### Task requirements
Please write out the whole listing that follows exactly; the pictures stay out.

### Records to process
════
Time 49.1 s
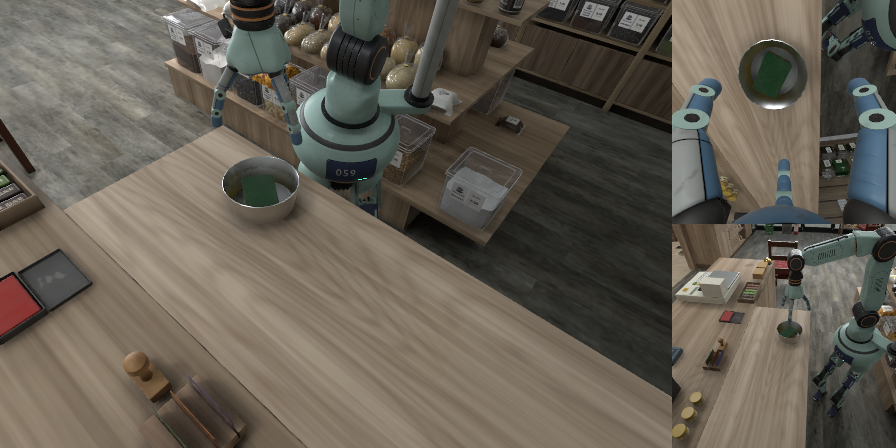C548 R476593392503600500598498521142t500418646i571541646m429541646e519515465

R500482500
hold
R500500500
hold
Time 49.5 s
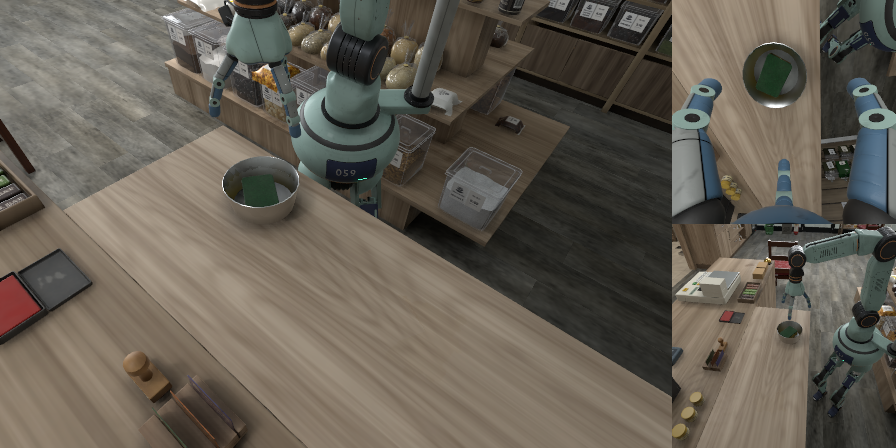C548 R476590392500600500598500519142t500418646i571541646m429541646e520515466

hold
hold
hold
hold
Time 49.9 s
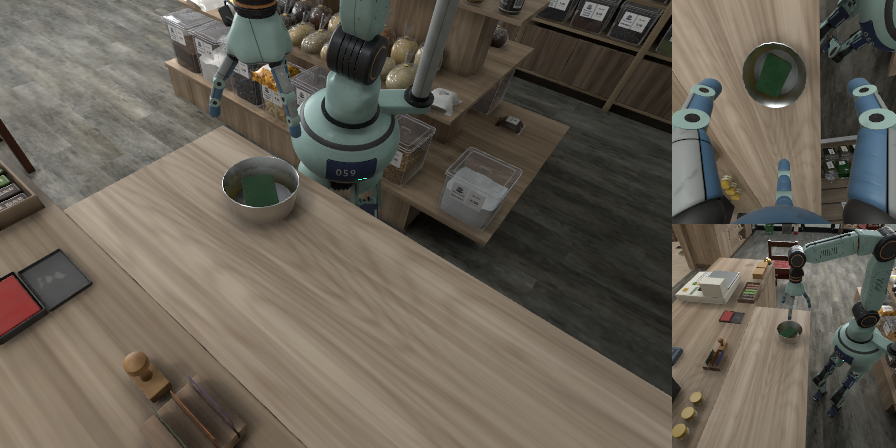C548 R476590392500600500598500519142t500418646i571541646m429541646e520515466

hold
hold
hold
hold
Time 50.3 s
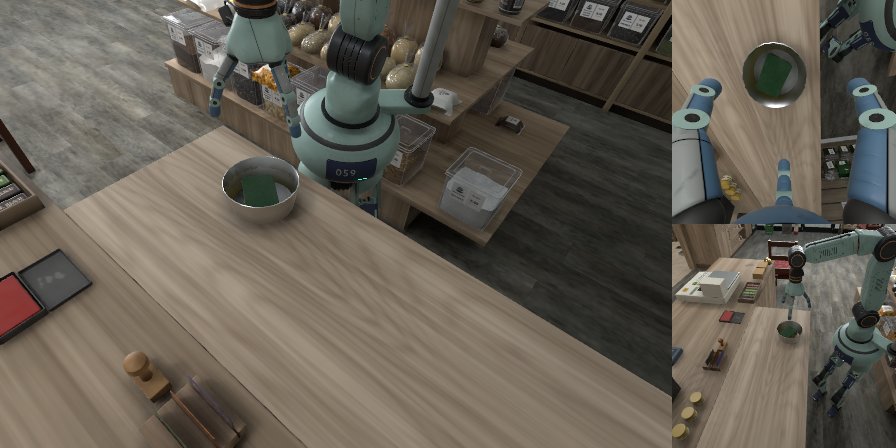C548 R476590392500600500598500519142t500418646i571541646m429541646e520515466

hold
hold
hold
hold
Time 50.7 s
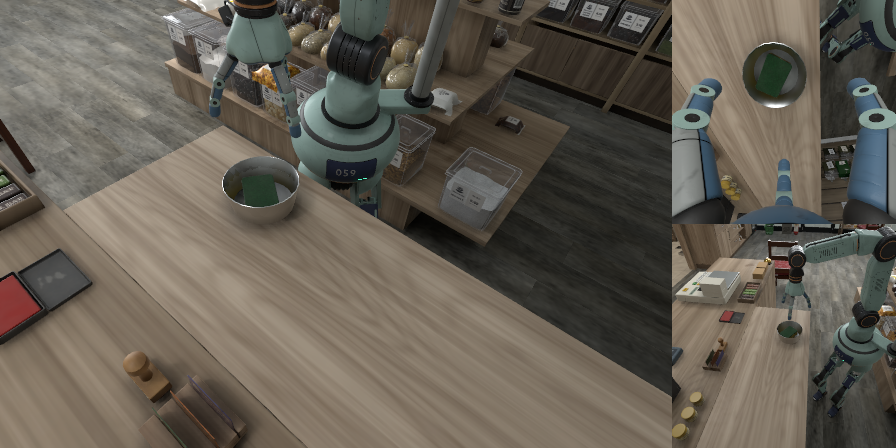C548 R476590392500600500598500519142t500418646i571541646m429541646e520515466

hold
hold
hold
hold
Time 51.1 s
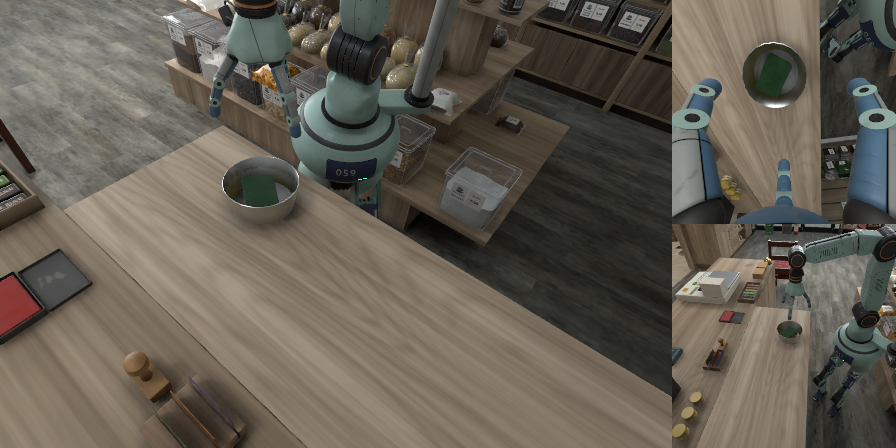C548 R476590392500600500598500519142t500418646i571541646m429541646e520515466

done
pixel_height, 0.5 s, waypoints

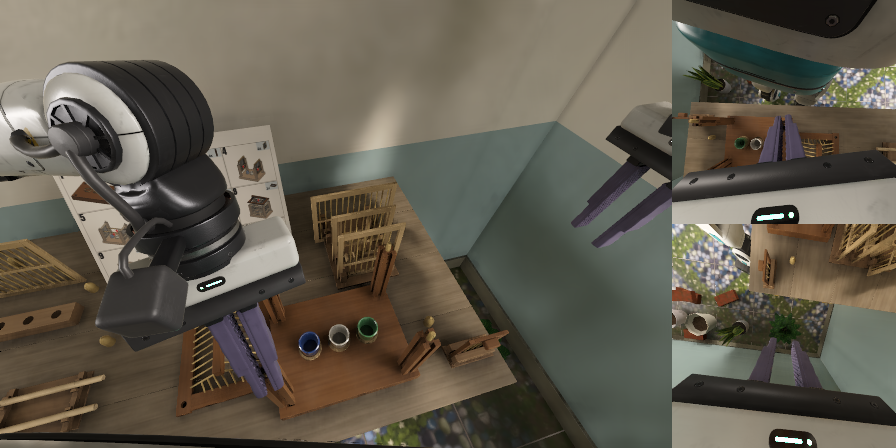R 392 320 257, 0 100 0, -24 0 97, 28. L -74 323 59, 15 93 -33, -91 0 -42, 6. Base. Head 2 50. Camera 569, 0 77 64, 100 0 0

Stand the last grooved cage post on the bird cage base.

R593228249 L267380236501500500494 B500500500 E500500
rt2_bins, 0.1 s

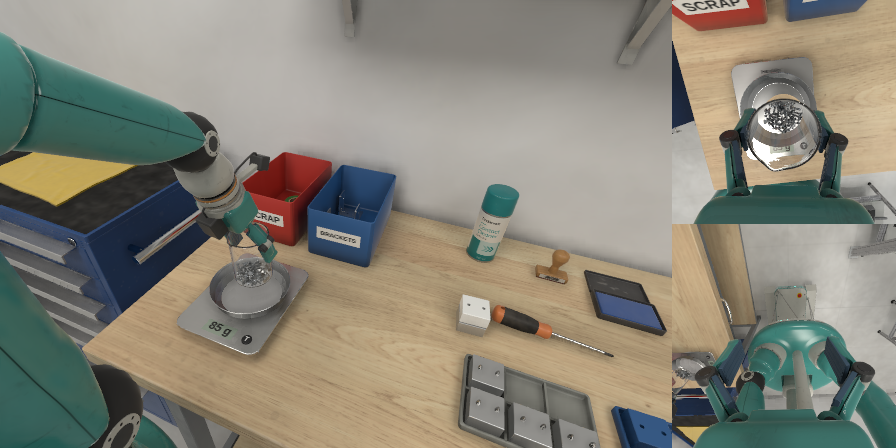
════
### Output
Time 49.1 s
C548 R476593392503600500598498521142t500418646i571541646m429541646e519515465

R500482500
hold
R500500500
hold
Time 49.5 s
C548 R476590392500600500598500519142t500418646i571541646m429541646e520515466

hold
hold
hold
hold
Time 49.9 s
C548 R476590392500600500598500519142t500418646i571541646m429541646e520515466

hold
hold
hold
hold
Time 50.3 s
C548 R476590392500600500598500519142t500418646i571541646m429541646e520515466

hold
hold
hold
hold
Time 50.7 s
C548 R476590392500600500598500519142t500418646i571541646m429541646e520515466

hold
hold
hold
hold
Time 51.1 s
C548 R476590392500600500598500519142t500418646i571541646m429541646e520515466

done
pixel_height, 0.5 s, waypoints

R 392 320 257, 0 100 0, -24 0 97, 28. L -74 323 59, 15 93 -33, -91 0 -42, 6. Base. Head 2 50. Camera 569, 0 77 64, 100 0 0

Stand the last grooved cage post on the bird cage base.

R593228249 L267380236501500500494 B500500500 E500500
rt2_bins, 0.1 s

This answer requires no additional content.